Entropy quality tests

This document describes how we test the quality of the entropy sources used to seed the Zircon CPRNG.

Theoretical concerns

Approximately speaking, it‘s sometimes easy to tell that a stream of numbers is not random by recognizing a pattern in it. It’s impossible to be sure that the numbers are truly random. The state of the art seems to be running several statistical tests on the data, and hoping to detect any exploitable weaknesses.

The problem of testing for randomness gets more difficult when the random numbers aren‘t perfectly random (when their distributions aren’t uniform, or when there are some limited correlations between numbers in the sequence). A stream of non-perfect random numbers still contains some randomness, but it's hard to determine how random it is.

For our purposes, a good measure of how much randomness is contained in a stream of non-perfectly random numbers is the min-entropy. This is related to the Shannon entropy used in information theory, but is always takes a smaller value. The min-entropy controls how much randomness we can reliably extract from the entropy source; see, for example https://en.wikipedia.org/wiki/Randomness_extractor#Formal_definition_of_extractors

From a practical standpoint, we can use the test suite described in US NIST SP800-90B to analyze samples of random from an entropy source. A prototype implementation for the tests is available from https://github.com/usnistgov/SP800-90B_EntropyAssessment. The suite takes a sample data file (say, 1MB of random bytes) as input. The nice thing about this test suite is that it can handle non-perfect RNGs, and it reports an estimate for how much min-entropy is contained in each byte of the random data stream.

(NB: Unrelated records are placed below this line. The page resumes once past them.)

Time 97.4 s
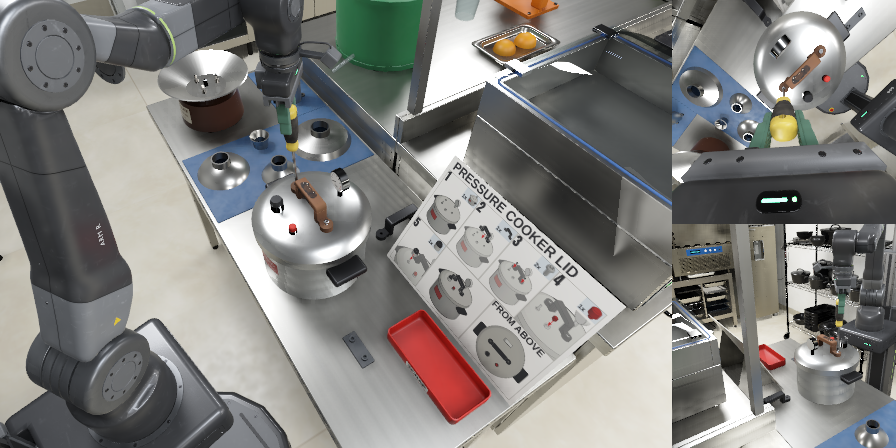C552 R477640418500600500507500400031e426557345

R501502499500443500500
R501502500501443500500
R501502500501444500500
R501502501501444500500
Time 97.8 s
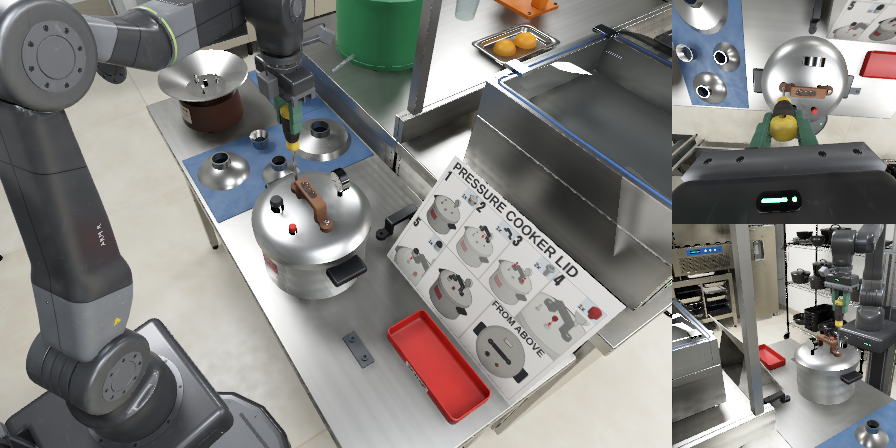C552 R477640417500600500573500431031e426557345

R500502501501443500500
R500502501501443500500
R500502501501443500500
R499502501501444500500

The importance of testing unprocessed data

After drawing entropy from our entropy sources, we will mix it into the CPRNG in a “safe” way that basically gets rid of detectable correlations and distributional imperfections in the raw random byte stream from the entropy source. This is a very important thing to do when actually generating random numbers to use, but we must avoid this mixing and processing phase when testing the entropy source itself.

For a stark example of why it‘s important to test unprocessed data if we want to test our actual entropy sources, here’s an experiment. It should run on any modern linux system with OpenSSL installed.

head -c 1000000 /dev/zero >zero.bin
openssl enc -aes-256-ctr -in zero.bin -out random.bin -nosalt -k "password"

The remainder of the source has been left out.